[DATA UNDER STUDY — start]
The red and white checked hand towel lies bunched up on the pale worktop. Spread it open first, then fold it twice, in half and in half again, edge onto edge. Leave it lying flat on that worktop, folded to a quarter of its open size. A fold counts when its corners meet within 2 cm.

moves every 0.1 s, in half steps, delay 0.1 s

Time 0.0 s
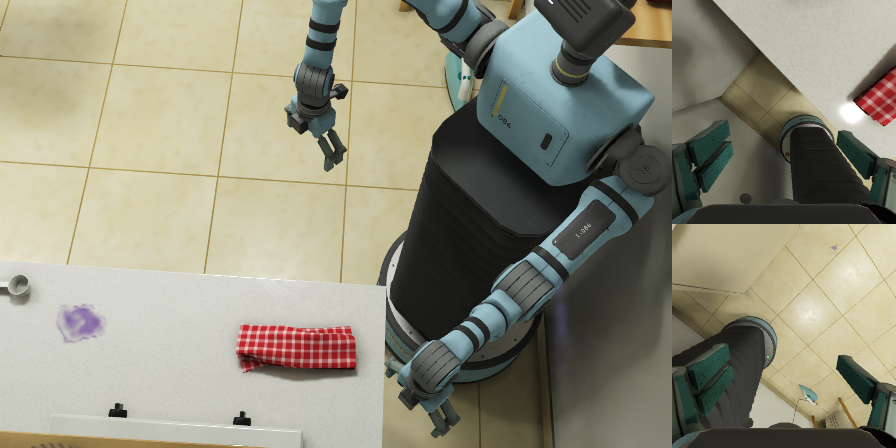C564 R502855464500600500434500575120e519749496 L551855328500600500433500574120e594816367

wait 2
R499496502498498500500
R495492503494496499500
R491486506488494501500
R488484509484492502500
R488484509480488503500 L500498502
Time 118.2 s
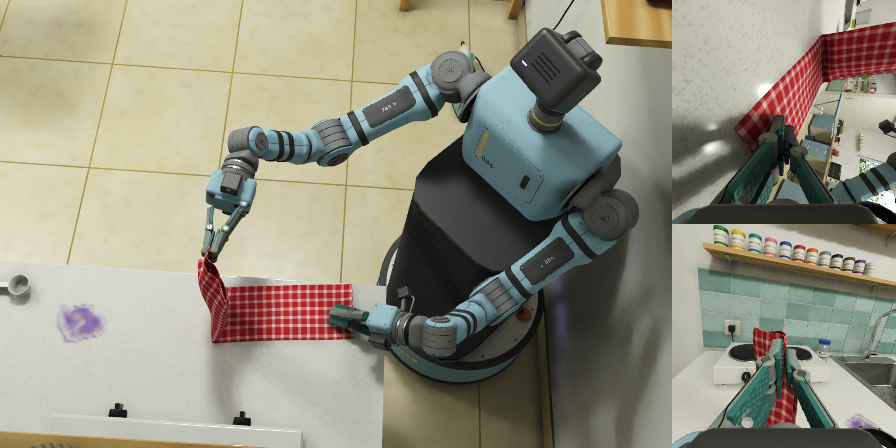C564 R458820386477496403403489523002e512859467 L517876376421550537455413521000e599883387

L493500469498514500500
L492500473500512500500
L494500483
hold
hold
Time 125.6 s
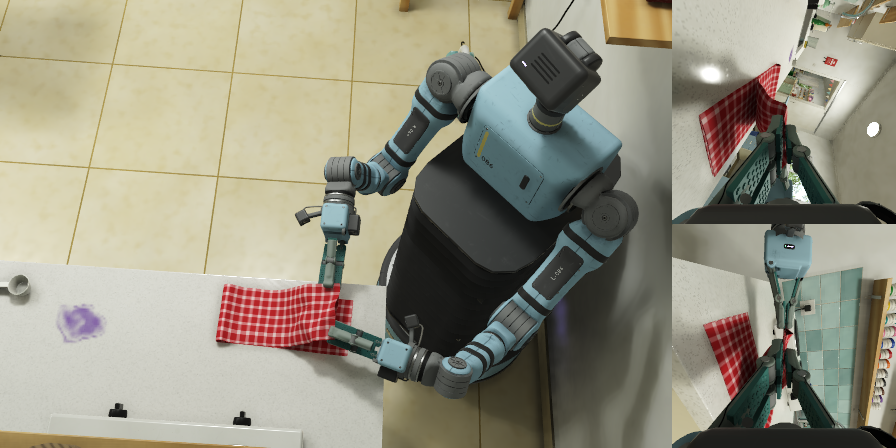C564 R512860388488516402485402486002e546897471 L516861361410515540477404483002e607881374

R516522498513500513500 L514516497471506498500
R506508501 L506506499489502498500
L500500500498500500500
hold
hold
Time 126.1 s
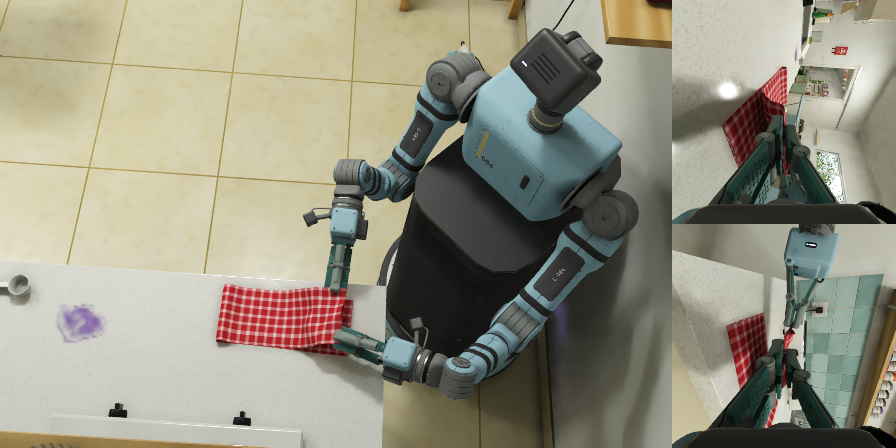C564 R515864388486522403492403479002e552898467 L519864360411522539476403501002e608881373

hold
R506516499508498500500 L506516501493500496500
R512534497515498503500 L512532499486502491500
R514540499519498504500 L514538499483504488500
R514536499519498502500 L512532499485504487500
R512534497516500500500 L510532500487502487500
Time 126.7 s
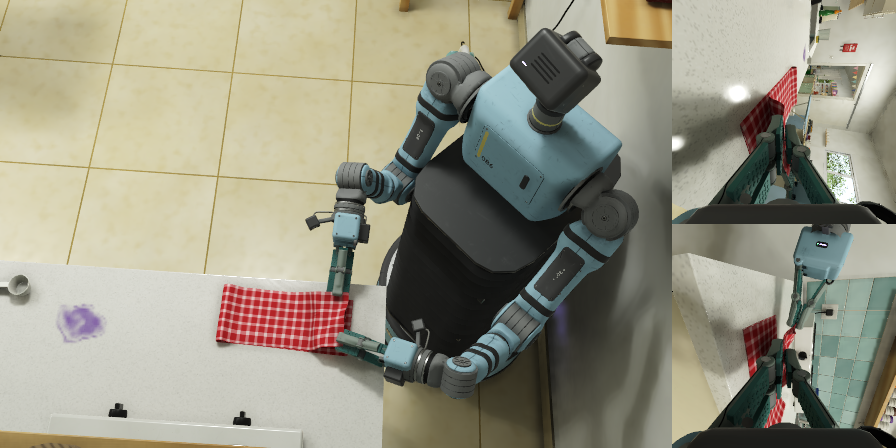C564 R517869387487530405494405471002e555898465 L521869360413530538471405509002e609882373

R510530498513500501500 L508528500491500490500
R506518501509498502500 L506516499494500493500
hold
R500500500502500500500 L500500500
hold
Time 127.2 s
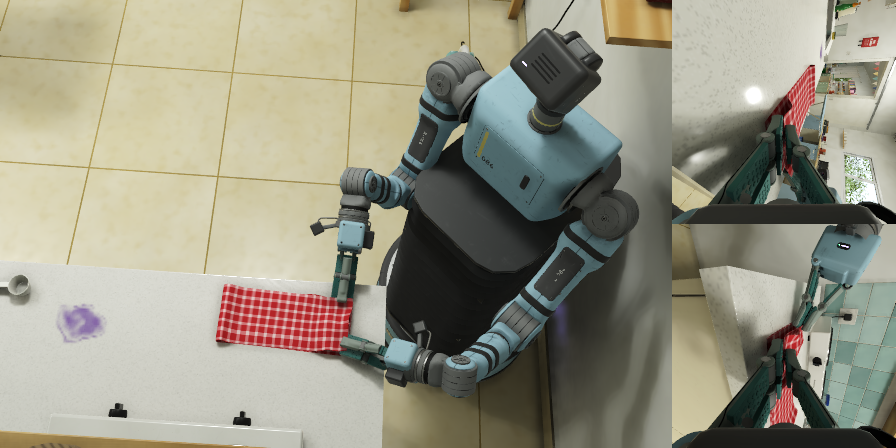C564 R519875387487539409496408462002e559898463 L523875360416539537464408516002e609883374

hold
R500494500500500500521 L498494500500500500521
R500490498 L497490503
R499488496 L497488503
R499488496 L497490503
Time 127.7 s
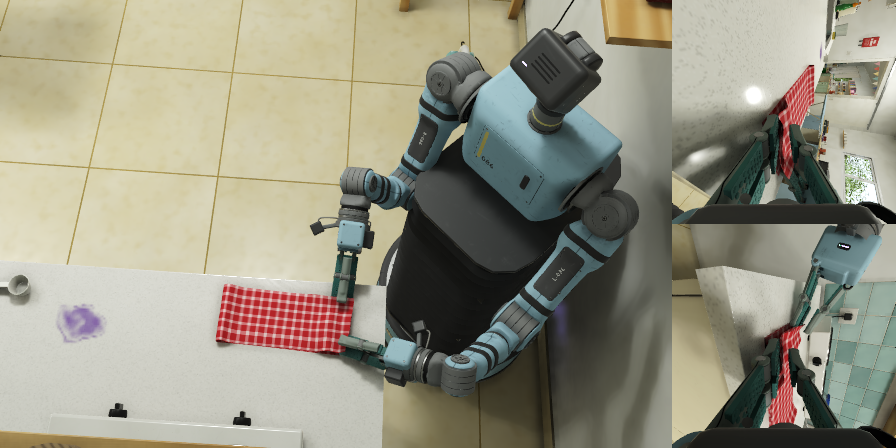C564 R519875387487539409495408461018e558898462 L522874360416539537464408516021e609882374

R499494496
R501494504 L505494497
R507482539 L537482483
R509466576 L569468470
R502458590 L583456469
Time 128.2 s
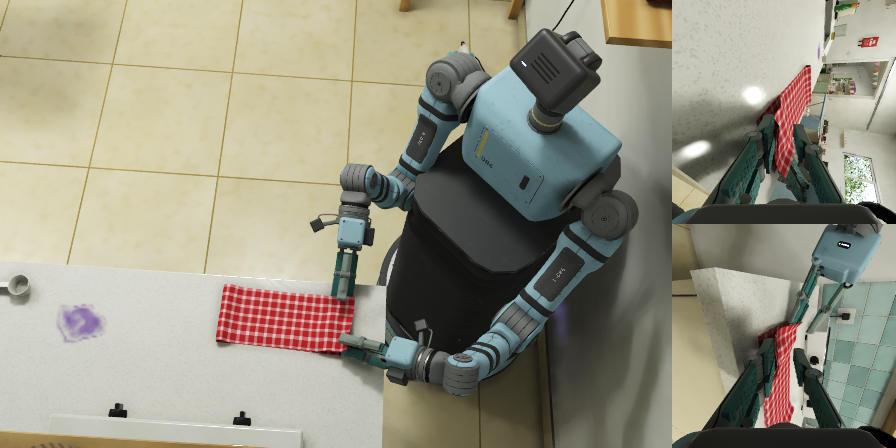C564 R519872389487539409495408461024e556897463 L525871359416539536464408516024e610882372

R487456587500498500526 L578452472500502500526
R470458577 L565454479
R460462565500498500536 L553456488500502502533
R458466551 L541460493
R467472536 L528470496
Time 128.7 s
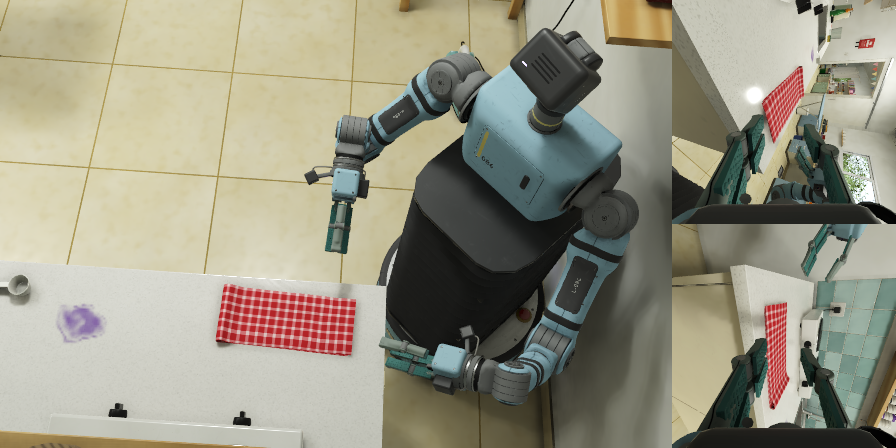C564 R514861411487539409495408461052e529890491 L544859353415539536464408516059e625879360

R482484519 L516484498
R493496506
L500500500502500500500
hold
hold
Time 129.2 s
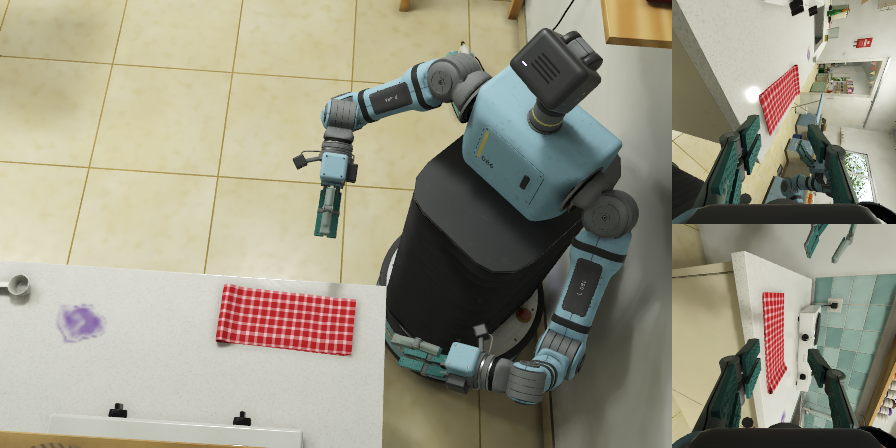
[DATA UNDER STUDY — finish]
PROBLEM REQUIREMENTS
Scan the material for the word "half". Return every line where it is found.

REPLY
The red and white checked hand towel lies bunched up on the pale worktop. Spread it open first, then fold it twice, in half and in half again, edge onto edge. Leave it lying flat on that worktop, folded to a quarter of its open size. A fold counts when its corners meet within 2 cm.
moves every 0.1 s, in half steps, delay 0.1 s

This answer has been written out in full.